Abstract:
Amharic is one of the official language of the Federal Democratic Republic of Ethiopia. There are
lots of historic Amharic and Ethiopic written documents addressing various relevant issues
including governance, science, religious, social rules, cultures and art works which are broad
indigenous knowledge. The written documents in Amharic have their unique racism-related ideas,
depending on the writer's preferences. Racism is currently the burning issue in Ethiopia. Racism
is not specifically tackled in Amharic Offline and Online textual, especially by employing
scientific studies and approaches. This study uses machine learning techniques to create a model
for identifying racist text in Amharic in both online and offline sources. The dataset is structured
using text from online and offline sources to create documents. The use of preprocessing and post
possessing helps to reduce unclear outcomes.

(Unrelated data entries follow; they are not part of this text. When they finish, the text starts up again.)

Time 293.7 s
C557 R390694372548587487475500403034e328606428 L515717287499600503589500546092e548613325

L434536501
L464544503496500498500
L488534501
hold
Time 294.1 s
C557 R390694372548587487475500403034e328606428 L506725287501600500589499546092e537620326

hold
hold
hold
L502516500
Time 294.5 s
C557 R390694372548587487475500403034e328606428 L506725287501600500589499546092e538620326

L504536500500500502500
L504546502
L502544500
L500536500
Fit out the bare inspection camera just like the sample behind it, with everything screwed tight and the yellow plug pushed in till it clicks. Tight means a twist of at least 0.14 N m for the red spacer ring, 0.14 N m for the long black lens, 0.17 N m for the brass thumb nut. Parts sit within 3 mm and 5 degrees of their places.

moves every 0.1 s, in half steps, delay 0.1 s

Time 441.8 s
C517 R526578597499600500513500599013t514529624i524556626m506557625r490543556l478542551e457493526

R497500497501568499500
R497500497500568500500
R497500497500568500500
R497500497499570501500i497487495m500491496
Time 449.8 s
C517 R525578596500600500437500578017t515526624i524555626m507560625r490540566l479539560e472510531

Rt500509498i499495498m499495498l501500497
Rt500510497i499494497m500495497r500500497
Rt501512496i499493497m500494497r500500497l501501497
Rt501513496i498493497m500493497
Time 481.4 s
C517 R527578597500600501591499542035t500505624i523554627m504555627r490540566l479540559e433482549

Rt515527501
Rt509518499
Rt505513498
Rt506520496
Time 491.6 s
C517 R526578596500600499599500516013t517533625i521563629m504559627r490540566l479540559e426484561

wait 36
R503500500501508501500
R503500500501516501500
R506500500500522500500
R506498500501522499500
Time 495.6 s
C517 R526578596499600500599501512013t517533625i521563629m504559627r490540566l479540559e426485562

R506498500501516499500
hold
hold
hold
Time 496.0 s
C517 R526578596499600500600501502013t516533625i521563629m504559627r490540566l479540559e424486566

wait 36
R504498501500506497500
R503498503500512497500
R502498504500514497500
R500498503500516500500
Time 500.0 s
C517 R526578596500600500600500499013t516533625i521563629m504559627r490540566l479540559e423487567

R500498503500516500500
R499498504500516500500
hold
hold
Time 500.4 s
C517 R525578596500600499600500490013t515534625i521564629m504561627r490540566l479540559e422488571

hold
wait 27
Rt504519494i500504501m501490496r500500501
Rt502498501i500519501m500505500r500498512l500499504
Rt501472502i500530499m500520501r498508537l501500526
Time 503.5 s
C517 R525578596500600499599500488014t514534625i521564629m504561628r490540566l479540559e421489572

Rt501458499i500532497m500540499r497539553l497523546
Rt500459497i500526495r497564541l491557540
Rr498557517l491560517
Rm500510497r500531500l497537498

The study used an experimental methodology to tackle an issue by applying various features
extraction, algorithms, and models. Research was utilized to extract the TF-IDF feature, TF-IDF
combines n-grams and a bag of words. SVM, BILSTM, and RF were employed for classification.
Each experiment was analyzed using a 5-fold cross-validation method.
In this study, a dataset is used to apply a feature extraction technique for classification. The dataset
was divided into categories like racism and non-racism. The experiment based on SVM
classification and feature extraction using a bag of words achieves great performance to compare
RF classification. In this work, an experimental performance result of 89.33% on an Amharic
document was obtained. In the BILSTM experiment, increasing the number of epochs and data
size increases the model's learning and thus the outcome.
This study, on the other hand, regularly misclassifies racism and non-racism, with indirect racism
inaccuracies accounting for 10.67% of the errors. According to the study's findings, the concept of
indirect Amharic racism was more difficult to grasp than the concept of direct racism. In ge neral,
a machine learning technique based on a binary dataset functions flawlessly for racism detection.